= Prologus Galeatus =

Preface by Saint Jerome to his Vulgate translations of I and II Kings and I and II Samuel

Extract from the preface, with the passage which gave it its nickname underlined in red, in the Patrologia Latina, v. 28.

The Prologus Galaetus or Galeatum principium (lit. and traditionally translated as "helmeted prologue"; or sometimes translated as "helmeted preface") is a preface by Jerome, dated 391–392, to his translation of the Liber Regum (the book of Kings composed of four parts: the first and second books of Samuel and the first and second books of Kings).

In this text, Jerome affirms his opposition to the books of the Old Testament which are outside the Hebrew canon. Jerome writes: "This prologue to the Scriptures may be appropriate as a helmeted introduction [galeatum principium] to all the books which we turn from Hebrew into Latin, so we may be able to know whatever is outside of these is set aside among the apocrypha.
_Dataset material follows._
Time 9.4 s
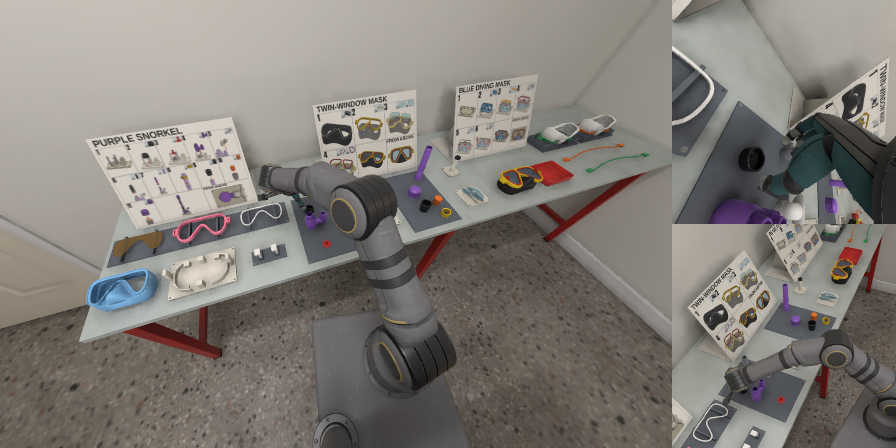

Therefore, Wisdom, which is commonly ascribed to Solomon, and the book of Jesus son of Sirach, and Judith and Tobias, and The Shepherd are not in the canon. I have found the First Book of the Maccabees (is) Hebrew, the Second is Greek, which may also be proven by their styles."
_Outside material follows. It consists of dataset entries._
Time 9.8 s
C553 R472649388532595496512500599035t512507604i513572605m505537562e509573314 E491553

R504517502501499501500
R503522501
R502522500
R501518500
== About the Hebrew canon ==

In this prologue Jerome mentioned the grouping, number, and order of the Hebrew Bible:
- Law consists five books: Genesis, Exodus, Leviticus, Numbers, Deuteronomy
- Prophets consists eight books: Joshua, Judges (includes Ruth), Samuel, Kings, Isaiah, Jeremiah (includes Lamentations), Ezekiel, Twelve Prophets
- Hagiographa consists nine books: Job, Psalms, Proverbs, Ecclesiastes, Song of Songs, Daniel, Chronicles, Ezra, Esther
When he counted, the books of Samuel and Kings were not divided in two. Ezra and Nehemiah were not separated either at the time. Also, he mentioned "some include Ruth and Lamentations amongst the Hagiographa."